Digital transformation is a trend that continues to dominate many industries. As Citrix CEO,Kirill Tatarinov, highlighted earlier this year, digital technologies are vital to making companies more productive and ultimately, more competitive.

Curious to find out the state of play in South Africa, we recently partnered with BMI-TechKnowledge (BMI-T), to look at the impact of ICT and digital transformation on South African businesses. The study, which you can find in full here, involved a total of 329 interviews with both business leaders and IT managers from 254 companies.

Interestingly, digital transformation readiness does not appear to top the priority list of the South African business decision-maker. In fact, the report suggests a sense of complacency—or even reluctance—among businesses regarding investment in progressive technologies.

Fifty-three percent of all respondents said that they were investing in technology simply to “keep the lights on” rather than for competitive-edge innovation. This means companies could be at risk of becoming irrelevant, as other countries surge ahead with digital transformation projects to create innovative and technology-driven businesses.

Digital is vital to future success

What was also clear is the disconnect between IT workers and business respondents. IT managers better understood the vital importance of digital transformation to improve performance and—ultimately—transform a company. As many as 83 percent of those working in IT identified a direct link between digital transformation and the achievement of strategic business objectives. However, only 31 percent of business respondents specified that their organisation had been driving digital transformation at the highest level.

In line with this finding, 56 percent of all respondents identified skills shortages as the top challenge to achieving technological innovation. Access to people with the right skill-sets to manage the new age of data-driven systems is important, yet tough, in the current market.

Despite this recognition, 75 percent of respondents did not see the need for a Chief Digital Officer and only around 5 percent of respondents regarded technology as a threat to their current job role. The general consensus was that human input would always be a necessity and nearly 35 percent of business respondents ultimately didn’t see technology having any impact on their role at all.

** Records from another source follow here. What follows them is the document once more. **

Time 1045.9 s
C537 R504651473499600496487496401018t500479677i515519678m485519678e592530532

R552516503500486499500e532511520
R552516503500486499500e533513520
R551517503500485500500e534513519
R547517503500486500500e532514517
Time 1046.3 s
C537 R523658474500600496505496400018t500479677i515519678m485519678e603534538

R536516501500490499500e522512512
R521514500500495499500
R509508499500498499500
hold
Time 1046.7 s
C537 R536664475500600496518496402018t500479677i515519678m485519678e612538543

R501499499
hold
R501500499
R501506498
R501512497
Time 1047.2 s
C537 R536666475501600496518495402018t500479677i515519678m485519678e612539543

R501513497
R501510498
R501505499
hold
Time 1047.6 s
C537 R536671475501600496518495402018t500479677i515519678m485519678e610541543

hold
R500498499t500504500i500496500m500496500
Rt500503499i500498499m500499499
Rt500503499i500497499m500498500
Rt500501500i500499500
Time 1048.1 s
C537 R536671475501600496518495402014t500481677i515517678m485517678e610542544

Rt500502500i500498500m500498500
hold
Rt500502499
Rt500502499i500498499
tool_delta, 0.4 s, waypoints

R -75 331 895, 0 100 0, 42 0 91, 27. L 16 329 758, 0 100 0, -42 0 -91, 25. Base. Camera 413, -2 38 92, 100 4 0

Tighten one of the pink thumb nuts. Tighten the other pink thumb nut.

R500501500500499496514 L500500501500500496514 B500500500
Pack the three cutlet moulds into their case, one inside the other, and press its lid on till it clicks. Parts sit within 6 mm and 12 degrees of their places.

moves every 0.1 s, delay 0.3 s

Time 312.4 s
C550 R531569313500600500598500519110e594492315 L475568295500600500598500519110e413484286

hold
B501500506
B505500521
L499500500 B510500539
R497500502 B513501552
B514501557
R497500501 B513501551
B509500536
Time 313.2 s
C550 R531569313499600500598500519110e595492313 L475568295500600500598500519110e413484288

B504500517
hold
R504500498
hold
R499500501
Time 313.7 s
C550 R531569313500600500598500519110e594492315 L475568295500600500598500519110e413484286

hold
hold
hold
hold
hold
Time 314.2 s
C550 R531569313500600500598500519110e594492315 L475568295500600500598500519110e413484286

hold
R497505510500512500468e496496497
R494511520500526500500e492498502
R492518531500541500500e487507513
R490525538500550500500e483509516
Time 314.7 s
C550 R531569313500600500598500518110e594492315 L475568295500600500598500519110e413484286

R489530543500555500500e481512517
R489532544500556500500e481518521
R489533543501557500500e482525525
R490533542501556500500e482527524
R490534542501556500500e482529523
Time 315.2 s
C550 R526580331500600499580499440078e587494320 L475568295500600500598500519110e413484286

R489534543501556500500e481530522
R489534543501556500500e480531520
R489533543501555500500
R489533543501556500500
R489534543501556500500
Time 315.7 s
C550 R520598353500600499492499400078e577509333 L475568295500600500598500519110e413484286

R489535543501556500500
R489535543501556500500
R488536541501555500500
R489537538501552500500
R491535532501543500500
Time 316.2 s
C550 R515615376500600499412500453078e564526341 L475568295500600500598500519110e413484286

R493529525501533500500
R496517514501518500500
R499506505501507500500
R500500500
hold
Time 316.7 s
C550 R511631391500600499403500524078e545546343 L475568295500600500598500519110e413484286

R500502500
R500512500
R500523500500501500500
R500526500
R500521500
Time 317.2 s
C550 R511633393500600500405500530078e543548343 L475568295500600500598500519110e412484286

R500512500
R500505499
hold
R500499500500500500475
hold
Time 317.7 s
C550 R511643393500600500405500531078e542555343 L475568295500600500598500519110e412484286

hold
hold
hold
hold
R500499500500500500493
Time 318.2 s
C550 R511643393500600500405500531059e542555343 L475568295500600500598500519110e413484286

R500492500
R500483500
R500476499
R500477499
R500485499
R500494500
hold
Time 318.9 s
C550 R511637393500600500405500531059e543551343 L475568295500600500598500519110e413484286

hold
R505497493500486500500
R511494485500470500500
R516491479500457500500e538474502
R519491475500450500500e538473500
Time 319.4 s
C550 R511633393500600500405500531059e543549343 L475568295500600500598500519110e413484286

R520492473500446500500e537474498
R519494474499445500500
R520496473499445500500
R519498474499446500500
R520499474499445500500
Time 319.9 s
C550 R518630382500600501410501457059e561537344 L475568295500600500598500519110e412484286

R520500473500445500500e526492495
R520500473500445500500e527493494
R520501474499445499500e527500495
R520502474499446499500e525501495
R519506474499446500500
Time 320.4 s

A missed opportunity for business innovation and growth in South Africa?

These issues aside, businesses did seem to understand that technological investment could result in improvements in growth, innovation and productivity. In fact, many felt that should a business invest in the right technologies to support digital transformation, there would be a 53 percent improvement in productivity, a 68 percent improvement in business growth and a 69 percent improvement in innovation. Technologies such as virtualisation and cloud computing were viewed as important to transforming businesses in the foreseeable future.

The bottom line, however, is this: from healthcare to financial services to government, everything is increasingly digital – allowing people, organisations and devices to engage and connect in new ways. In order for South African businesses to become more agile, competitive and relevant, proactive investment in innovative technologies is an imperative.

Given how the convergence of cloud, mobile, big data analytics and IoT has changed and improved the way global counterparts work and live, South African businesses now have a choice: either invest in technology for the purpose of innovation rather than just operational efficiency, or risk falling behind. Investment now in foundational technologies may ultimately shift South Africa towards a more positive and productive future.

Citrix commissioned BMI-T to conduct a survey which consisted of 329 interviews in 254 companies with an eventual 40/60 split between business and ICT technical respondents. The surveys were conducted during the month of September 2016. Industry sectors selected were Finance, Manufacturing, Government, Health, Education, Media and Communications.